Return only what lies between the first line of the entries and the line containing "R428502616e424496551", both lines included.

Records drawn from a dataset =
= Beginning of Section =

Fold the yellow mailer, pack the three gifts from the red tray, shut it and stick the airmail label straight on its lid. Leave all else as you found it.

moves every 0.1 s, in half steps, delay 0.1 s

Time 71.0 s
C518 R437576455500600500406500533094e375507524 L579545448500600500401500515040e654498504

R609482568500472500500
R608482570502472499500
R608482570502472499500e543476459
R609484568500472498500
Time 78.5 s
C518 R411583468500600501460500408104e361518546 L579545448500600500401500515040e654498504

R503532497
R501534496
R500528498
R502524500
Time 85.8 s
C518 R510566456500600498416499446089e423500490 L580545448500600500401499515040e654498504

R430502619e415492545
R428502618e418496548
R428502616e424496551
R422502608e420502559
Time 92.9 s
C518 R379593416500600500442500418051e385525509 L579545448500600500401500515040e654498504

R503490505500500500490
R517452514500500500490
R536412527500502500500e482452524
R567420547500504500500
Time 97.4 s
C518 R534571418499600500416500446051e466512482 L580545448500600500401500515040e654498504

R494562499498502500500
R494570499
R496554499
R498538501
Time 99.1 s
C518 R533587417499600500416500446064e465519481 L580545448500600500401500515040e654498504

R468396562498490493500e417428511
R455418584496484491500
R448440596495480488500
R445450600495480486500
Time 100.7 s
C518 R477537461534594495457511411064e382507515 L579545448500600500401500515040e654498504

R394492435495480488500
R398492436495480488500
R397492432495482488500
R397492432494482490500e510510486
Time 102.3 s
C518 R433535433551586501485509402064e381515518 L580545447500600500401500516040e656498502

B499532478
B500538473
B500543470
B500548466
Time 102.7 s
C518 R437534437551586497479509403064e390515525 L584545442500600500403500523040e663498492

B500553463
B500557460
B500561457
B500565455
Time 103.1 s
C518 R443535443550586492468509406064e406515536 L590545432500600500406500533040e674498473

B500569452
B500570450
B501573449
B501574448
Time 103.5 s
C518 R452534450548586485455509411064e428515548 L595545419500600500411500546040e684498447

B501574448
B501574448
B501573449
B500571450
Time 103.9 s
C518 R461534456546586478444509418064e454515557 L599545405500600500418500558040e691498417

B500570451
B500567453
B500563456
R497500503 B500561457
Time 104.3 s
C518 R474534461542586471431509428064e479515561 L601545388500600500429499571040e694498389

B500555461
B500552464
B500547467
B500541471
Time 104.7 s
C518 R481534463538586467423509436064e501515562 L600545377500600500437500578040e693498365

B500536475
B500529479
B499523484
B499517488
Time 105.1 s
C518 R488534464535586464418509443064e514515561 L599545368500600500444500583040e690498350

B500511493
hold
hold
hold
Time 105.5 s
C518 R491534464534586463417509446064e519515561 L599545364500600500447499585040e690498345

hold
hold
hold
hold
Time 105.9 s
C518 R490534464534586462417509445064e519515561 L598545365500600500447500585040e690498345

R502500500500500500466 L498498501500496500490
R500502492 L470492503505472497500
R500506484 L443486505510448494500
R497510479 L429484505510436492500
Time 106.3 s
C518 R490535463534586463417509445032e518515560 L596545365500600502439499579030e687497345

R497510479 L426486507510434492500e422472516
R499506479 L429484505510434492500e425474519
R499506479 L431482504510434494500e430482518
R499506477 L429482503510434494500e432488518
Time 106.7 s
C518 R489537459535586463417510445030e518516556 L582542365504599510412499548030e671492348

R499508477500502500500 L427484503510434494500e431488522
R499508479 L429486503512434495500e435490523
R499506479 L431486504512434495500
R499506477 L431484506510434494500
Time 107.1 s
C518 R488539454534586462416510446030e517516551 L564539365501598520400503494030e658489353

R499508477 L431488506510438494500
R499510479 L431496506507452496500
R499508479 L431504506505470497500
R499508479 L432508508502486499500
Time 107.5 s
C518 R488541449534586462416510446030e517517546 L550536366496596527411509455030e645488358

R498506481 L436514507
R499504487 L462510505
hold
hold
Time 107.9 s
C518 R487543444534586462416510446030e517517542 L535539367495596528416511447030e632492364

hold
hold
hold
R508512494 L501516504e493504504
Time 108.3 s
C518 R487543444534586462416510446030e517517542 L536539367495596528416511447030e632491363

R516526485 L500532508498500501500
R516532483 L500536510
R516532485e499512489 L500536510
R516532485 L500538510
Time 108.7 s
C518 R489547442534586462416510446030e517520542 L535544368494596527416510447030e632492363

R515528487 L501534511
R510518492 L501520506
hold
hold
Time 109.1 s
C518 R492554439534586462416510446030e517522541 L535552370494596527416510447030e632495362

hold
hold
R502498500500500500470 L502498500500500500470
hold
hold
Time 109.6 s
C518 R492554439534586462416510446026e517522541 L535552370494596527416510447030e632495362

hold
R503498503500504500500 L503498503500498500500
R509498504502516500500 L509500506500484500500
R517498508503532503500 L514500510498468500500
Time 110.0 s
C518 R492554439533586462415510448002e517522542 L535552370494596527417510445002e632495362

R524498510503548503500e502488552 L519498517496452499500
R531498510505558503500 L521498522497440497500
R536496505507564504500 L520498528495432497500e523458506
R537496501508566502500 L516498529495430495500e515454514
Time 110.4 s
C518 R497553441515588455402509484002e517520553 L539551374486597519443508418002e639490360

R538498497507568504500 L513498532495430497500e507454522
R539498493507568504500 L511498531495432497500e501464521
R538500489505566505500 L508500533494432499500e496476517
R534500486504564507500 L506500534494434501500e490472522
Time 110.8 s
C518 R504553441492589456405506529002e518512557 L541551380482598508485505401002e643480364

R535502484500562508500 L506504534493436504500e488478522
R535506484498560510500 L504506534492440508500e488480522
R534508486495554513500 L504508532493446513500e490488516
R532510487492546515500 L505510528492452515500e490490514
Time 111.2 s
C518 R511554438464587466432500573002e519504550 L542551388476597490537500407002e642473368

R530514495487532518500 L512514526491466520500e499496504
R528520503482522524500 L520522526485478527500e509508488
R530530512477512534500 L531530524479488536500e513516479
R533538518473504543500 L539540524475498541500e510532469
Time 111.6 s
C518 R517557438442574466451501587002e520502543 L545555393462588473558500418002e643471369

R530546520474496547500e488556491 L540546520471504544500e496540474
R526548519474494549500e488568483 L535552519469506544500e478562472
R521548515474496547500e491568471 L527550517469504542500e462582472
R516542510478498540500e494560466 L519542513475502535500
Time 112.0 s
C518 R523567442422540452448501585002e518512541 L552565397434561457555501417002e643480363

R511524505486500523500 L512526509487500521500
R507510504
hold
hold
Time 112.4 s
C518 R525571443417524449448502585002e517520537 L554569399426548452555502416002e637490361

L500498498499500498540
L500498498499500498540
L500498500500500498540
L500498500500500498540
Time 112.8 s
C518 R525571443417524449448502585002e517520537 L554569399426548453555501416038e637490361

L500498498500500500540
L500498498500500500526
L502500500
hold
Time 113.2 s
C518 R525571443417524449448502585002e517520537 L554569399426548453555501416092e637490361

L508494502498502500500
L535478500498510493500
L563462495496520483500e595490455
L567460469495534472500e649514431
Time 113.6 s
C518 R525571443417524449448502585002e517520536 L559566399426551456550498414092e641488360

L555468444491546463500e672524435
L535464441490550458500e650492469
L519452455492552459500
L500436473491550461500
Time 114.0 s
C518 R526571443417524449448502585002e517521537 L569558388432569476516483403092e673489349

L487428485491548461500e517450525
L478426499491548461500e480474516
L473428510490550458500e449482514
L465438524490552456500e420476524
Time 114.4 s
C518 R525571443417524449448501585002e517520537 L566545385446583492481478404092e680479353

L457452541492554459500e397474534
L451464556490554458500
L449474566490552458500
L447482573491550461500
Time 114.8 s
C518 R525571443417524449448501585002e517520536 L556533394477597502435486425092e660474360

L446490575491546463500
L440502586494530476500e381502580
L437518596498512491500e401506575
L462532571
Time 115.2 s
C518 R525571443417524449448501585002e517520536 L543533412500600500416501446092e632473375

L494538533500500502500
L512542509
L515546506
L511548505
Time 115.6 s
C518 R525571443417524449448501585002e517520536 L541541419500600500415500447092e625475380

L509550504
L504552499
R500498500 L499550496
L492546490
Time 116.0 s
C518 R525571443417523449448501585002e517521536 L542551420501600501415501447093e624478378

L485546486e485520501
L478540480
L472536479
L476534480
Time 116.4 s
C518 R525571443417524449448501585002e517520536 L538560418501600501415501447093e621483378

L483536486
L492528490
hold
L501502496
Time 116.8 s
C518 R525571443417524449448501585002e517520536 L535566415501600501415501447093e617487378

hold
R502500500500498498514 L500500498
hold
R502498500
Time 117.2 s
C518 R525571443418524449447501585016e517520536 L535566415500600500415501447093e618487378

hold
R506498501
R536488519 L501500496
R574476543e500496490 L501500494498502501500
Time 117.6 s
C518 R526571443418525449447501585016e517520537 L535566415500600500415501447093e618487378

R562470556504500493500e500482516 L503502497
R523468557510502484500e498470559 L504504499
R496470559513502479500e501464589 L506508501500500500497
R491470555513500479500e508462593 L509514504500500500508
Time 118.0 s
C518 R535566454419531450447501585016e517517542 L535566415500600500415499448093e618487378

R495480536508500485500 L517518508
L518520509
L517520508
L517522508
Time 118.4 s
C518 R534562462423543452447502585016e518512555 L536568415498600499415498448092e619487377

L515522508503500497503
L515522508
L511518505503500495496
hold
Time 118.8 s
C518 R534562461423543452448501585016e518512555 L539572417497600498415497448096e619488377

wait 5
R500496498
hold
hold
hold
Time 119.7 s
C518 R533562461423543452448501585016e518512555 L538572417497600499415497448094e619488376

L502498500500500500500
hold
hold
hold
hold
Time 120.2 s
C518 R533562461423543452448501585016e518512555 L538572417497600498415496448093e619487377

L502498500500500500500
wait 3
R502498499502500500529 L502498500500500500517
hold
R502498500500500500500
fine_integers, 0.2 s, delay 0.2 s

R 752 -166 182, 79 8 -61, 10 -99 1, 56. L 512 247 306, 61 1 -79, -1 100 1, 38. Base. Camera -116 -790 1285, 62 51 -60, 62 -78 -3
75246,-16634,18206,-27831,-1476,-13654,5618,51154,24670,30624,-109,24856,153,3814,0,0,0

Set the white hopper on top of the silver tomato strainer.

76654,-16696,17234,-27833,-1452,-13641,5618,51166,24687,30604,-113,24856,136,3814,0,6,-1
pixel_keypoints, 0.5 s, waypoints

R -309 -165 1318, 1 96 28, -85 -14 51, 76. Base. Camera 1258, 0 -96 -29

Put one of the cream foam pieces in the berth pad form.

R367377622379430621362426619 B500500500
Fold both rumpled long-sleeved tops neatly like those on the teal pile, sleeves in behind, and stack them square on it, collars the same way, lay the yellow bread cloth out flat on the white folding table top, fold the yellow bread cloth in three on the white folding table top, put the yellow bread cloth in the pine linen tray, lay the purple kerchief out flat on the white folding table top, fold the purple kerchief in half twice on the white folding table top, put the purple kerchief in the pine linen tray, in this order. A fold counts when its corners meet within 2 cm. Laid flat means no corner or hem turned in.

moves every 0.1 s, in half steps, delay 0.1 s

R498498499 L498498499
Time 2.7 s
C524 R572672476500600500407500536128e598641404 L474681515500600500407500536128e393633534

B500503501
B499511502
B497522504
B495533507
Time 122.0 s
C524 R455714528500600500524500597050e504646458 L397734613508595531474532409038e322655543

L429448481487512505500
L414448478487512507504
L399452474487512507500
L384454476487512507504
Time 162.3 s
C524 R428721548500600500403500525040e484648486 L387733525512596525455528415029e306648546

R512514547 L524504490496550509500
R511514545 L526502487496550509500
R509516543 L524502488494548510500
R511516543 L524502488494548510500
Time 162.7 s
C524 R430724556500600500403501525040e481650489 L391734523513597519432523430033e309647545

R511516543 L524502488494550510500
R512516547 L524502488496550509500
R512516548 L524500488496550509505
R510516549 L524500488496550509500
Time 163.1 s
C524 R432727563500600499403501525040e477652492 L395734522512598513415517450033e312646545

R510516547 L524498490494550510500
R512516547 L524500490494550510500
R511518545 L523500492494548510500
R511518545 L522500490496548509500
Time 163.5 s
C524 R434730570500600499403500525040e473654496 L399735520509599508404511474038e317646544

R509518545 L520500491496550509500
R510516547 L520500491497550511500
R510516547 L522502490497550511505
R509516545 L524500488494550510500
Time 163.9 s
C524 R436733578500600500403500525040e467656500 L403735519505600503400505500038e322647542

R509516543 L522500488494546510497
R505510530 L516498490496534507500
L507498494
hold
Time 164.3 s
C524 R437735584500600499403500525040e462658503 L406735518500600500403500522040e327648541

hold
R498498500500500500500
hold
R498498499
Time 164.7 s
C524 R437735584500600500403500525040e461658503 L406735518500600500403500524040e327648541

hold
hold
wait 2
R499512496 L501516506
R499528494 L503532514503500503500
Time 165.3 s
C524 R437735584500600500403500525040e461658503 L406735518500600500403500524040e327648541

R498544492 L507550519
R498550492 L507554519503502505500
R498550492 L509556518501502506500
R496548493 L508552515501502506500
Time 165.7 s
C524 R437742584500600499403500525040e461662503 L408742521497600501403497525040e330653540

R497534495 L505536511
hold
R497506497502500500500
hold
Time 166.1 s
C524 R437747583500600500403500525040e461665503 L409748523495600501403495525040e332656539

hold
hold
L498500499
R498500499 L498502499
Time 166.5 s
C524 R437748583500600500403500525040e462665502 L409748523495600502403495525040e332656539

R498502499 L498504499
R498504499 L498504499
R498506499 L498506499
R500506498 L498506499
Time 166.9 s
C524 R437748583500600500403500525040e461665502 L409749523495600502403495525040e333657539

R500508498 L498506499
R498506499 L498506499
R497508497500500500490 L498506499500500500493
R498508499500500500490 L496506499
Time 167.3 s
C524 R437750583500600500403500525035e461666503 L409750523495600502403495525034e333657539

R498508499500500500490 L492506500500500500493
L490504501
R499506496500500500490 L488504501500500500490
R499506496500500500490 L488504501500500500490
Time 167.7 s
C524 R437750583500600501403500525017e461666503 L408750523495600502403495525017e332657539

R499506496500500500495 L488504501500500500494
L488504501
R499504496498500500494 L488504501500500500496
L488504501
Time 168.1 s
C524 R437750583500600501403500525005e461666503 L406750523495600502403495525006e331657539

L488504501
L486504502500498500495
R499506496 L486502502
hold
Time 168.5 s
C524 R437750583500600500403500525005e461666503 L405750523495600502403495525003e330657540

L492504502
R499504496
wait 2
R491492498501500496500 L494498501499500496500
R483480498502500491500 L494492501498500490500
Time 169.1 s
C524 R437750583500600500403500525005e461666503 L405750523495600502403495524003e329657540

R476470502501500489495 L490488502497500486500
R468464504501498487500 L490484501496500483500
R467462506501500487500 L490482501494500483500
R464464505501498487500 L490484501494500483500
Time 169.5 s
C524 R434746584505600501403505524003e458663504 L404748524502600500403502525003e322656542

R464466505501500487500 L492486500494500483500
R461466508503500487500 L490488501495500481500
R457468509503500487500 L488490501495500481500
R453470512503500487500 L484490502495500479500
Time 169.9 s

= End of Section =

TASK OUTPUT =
Fold the yellow mailer, pack the three gifts from the red tray, shut it and stick the airmail label straight on its lid. Leave all else as you found it.

moves every 0.1 s, in half steps, delay 0.1 s

Time 71.0 s
C518 R437576455500600500406500533094e375507524 L579545448500600500401500515040e654498504

R609482568500472500500
R608482570502472499500
R608482570502472499500e543476459
R609484568500472498500
Time 78.5 s
C518 R411583468500600501460500408104e361518546 L579545448500600500401500515040e654498504

R503532497
R501534496
R500528498
R502524500
Time 85.8 s
C518 R510566456500600498416499446089e423500490 L580545448500600500401499515040e654498504

R430502619e415492545
R428502618e418496548
R428502616e424496551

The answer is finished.